Photo by Shriya Samavai
Rani Som (she/her) is an Indian-American trans femme visual artist and author. Her work (published under the name Bishakh Som) has appeared in The New Yorker, MoMA.org, Autostraddle, The Strumpet, The Boston Review, The Georgia Review, Black Warrior Review and The Brooklyn Rail, amongst other publications. Her graphic novel Apsara Engine (The Feminist Press) is the winner of a 2020 L.A. Times Book Prize for Best Graphic Novel and a 2021 Lambda Literary Award winner for Best LGBTQ Comics. Her graphic memoir Spellbound (Street Noise Books) was also a 2021 Lambda Literary Award finalist. Rani has illustrated two books about architecture: The Prefab Bathroom: An Architectural History, (McFarland Press) and Cocktails and Conversations: Dialogues on Architectural Design (AIA New York). Rani’s artwork was featured in solo shows at ArtLexis Gallery and at Jaya Yoga Center and in group shows at The Society of Illustrators in New York, the Bannister Gallery at Rhode Island College, Issyra Gallery, the Grady Alexis Gallery, De Cacaofabriek in the Netherlands and most recently at Art Omi in Ghent, NY. You can see her work at www.bishakh.com.

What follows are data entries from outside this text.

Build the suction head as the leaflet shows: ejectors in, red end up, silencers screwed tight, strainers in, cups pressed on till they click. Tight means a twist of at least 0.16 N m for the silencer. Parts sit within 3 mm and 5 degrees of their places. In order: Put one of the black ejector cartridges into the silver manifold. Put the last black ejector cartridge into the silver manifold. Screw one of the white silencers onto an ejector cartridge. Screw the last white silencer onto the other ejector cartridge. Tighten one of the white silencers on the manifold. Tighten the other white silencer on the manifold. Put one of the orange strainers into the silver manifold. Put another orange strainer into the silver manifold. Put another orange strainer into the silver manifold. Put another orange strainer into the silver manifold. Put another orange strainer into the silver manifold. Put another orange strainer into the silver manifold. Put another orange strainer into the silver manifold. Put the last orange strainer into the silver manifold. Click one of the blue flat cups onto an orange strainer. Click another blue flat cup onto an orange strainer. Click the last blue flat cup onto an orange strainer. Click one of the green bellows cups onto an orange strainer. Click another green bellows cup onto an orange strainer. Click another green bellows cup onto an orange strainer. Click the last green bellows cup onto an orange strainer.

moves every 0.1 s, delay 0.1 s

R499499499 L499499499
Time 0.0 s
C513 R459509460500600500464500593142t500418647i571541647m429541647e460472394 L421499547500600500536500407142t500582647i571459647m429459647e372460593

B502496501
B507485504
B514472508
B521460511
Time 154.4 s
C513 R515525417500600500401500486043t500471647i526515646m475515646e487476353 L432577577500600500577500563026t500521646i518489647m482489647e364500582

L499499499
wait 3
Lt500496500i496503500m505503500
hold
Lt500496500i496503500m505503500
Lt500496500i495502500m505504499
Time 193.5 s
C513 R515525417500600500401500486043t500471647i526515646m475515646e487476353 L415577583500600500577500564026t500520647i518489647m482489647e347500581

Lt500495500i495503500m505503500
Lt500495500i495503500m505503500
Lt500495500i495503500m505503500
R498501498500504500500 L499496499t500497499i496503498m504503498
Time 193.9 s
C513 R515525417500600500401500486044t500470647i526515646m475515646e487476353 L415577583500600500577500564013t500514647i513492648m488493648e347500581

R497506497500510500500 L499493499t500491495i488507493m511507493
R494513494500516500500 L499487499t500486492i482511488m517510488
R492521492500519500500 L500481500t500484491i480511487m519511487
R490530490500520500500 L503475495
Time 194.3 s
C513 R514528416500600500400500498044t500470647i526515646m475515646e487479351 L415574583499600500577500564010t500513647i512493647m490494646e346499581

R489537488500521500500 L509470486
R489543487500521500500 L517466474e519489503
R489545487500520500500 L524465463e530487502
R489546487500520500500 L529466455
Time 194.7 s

Pri Aguilar (They/Them) is a queer Peruvian-American, storyteller and culinary artist. Their food is centered around comfort food, complimented with seasonal ingredients and unique flavors that reflect their influence of the multicultural communities growing up in NYC. They also run Nueva Yolk, an ice cream and sorbet pop-up that honors distinct and familiar flavors of the Latin American diaspora.